We present a Bayesian Neural Radiance Field (NeRF), which explicitly quantifies uncertainty in the volume density by modeling uncertainty in the occupancy, without the need for additional networks, making it particularly suited for challenging observations and uncontrolled image environments. NeRF diverges from traditional geometric methods by providing an enriched scene representation, rendering color and density in 3D space from various viewpoints. However, NeRF encounters limitations in addressing uncertainties solely through geometric structure information, leading to inaccuracies when interpreting scenes with insufficient real-world observations. While previous efforts have relied on auxiliary networks, we propose a series of formulation extensions to NeRF that manage uncertainties in density, both color and density, and occupancy, all without the need for additional networks. In experiments, we show that our method significantly enhances performance on RGB and depth images in the comprehensive dataset. Given that uncertainty modeling aligns well with the inherently uncertain environments of Simultaneous Localization and Mapping (SLAM), we applied our approach to SLAM systems and observed notable improvements in mapping and tracking performance. These results confirm the effectiveness of our Bayesian NeRF approach in quantifying uncertainty based on geometric structure, making it a robust solution for challenging real-world scenarios.
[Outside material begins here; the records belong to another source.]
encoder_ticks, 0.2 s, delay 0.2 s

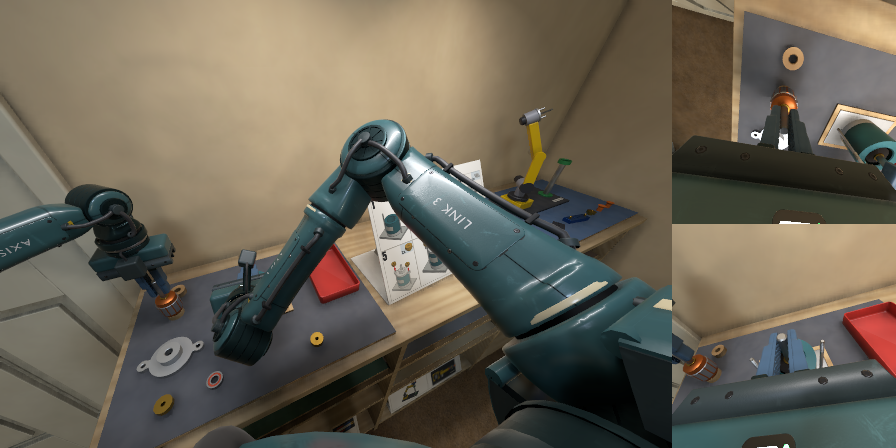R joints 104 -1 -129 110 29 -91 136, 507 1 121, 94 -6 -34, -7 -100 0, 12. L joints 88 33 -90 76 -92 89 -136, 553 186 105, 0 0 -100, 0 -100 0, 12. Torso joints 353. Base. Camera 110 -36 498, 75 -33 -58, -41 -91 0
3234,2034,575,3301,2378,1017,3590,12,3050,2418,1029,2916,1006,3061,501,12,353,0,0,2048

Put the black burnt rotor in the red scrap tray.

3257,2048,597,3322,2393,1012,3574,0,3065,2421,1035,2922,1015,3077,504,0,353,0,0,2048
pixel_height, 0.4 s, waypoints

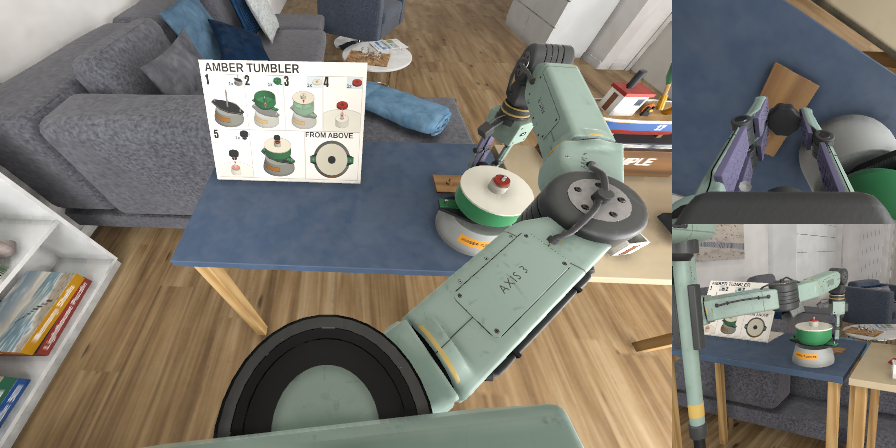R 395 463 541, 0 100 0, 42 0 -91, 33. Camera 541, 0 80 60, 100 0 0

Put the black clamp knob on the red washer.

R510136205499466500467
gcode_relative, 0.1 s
Paper Structure (19 sections, 14 equations, 5 figures, 3 tables)

This paper contains 19 sections, 14 equations, 5 figures, 3 tables.

Figures (5)

  • Figure 1: Quantitative results. Ground Truth (Left), baseline model prediction (Middle), our method's prediction (Right). All models were trained on 4 images from the NeRF dataset and predict unobserved viewpoints.
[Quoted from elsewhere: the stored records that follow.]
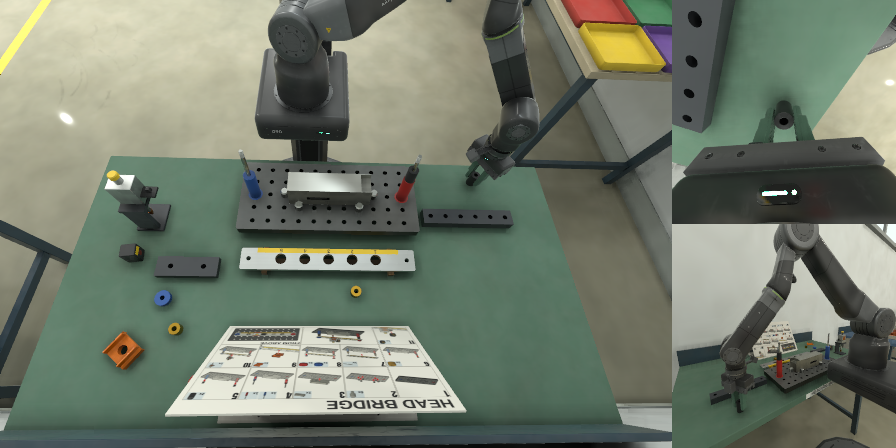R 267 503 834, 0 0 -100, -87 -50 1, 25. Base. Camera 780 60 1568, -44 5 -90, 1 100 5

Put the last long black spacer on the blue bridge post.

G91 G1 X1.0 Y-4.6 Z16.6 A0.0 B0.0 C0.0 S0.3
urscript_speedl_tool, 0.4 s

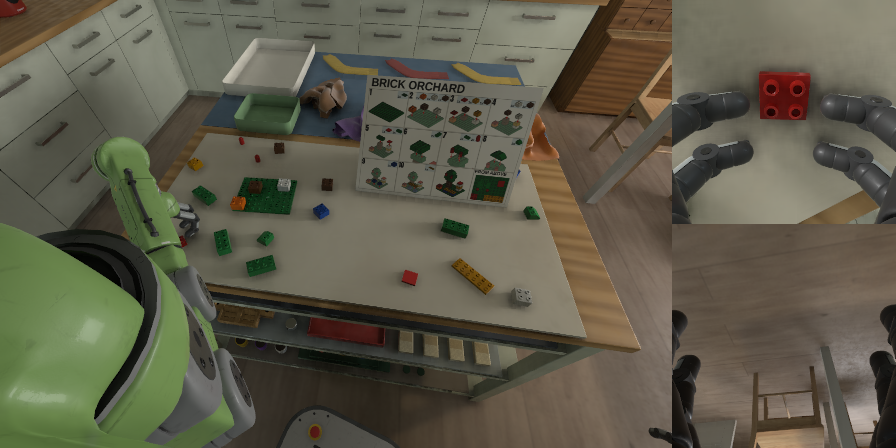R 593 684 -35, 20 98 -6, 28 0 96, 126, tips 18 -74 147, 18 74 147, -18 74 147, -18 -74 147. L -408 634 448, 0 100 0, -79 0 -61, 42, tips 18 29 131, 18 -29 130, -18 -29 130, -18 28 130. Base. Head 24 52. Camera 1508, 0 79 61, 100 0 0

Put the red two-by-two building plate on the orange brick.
  • Figure 2: Dataset Settings. We conduct experiments on NeRF synthetic, real-world, and ModelNet datasets, using green cameras for training and blue cameras for testing. (a) The NeRF synthetic dataset evaluates unobserved predictions with limited training views, while the real-world dataset assesses observed predictions with forward-facing camera trajectories. (b) The ModelNet dataset evaluates both unobserved and observed predictions using 36 images spaced at 10-degree intervals.
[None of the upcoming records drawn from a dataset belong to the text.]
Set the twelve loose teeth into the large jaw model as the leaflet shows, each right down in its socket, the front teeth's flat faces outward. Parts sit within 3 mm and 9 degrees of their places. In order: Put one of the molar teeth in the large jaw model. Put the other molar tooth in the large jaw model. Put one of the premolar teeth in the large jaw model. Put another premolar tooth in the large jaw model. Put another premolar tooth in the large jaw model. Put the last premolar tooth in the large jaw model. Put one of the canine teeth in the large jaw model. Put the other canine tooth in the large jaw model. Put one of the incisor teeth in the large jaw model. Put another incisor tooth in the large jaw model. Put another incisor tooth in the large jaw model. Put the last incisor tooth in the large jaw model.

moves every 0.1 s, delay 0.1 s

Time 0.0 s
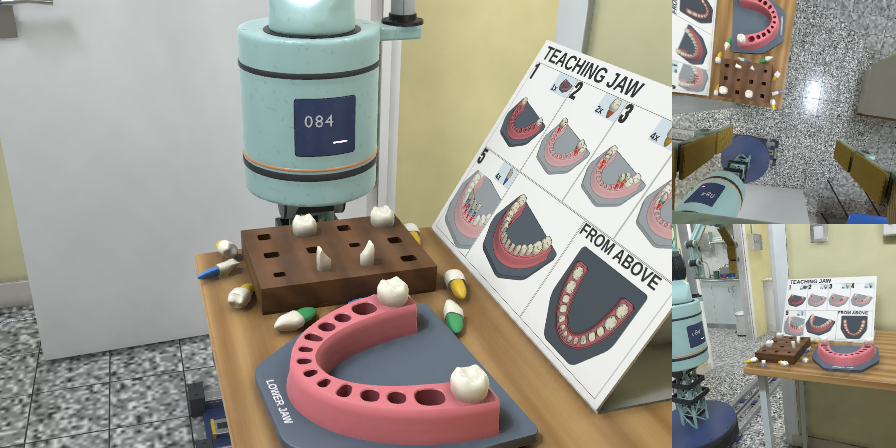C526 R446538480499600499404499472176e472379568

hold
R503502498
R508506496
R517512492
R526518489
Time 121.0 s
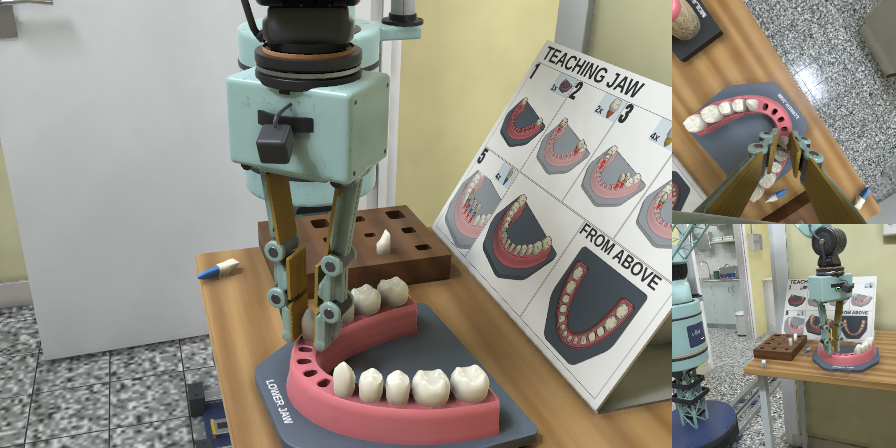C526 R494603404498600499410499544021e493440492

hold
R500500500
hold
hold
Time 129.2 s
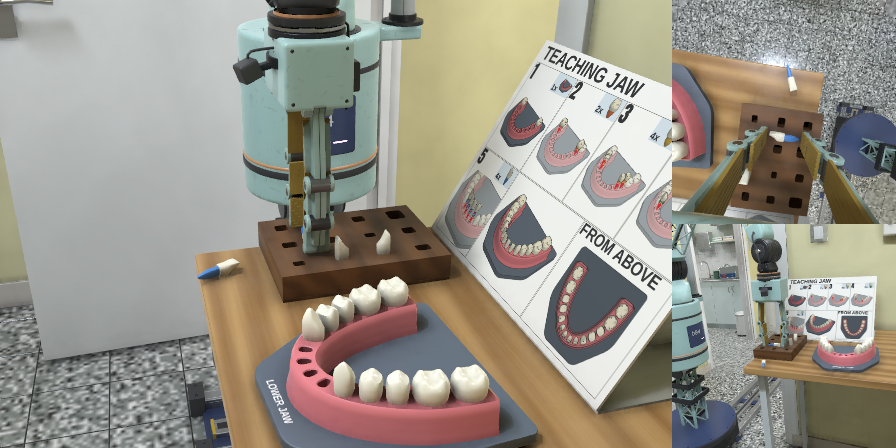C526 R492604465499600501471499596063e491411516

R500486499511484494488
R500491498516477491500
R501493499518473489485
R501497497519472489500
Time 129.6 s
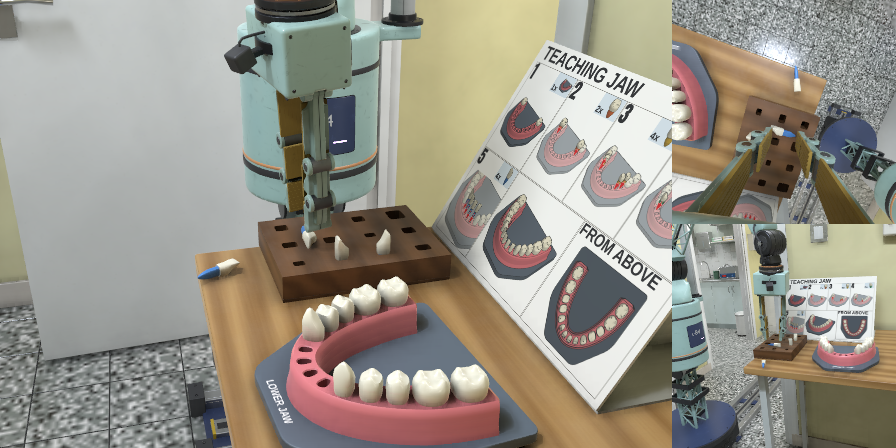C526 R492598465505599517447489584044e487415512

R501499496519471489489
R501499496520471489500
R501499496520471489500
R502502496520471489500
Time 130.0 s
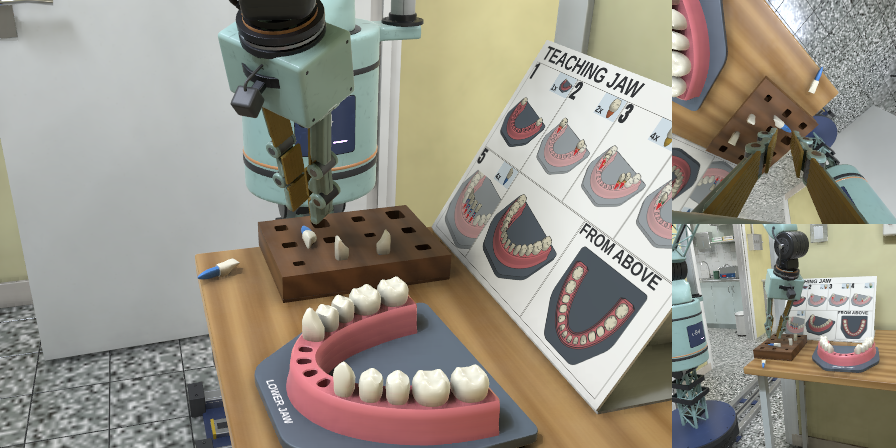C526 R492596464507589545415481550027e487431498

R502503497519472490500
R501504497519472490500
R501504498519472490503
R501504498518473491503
  • Figure 3: Qualitative Comparisons on NeRF synthetic and LLFF datasets mildenhall2021nerf. The Chair scene is from the NeRF synthetic dataset trained with the syn4 setting, and the T-rex scene is from the LLFF dataset trained with the real8 setting. These settings are described in \ref{['fig: dataset setting']}. While incorporating uncertainty improves performance, the (b) Color method in synthetic datasets struggles with density estimation, causing objects to appear faded.
  • Figure 4: Qualitative Comparisons on ModelNet wu20153d. The sofa and dresser scene employs an unobserved view setting and is trained using 8 images. In this scene, the (d) Den_cf and (f) Occupancy methods effectively addresses the blurring issue.
  • Figure 5: Mapping and Tracking Visualization Results on the Replica Office2 scene. The figure shows intermediate rendering results during the mapping process, which are not used for training. Our method demonstrates improvements over the original method in both mapping and tracking, even with limited data.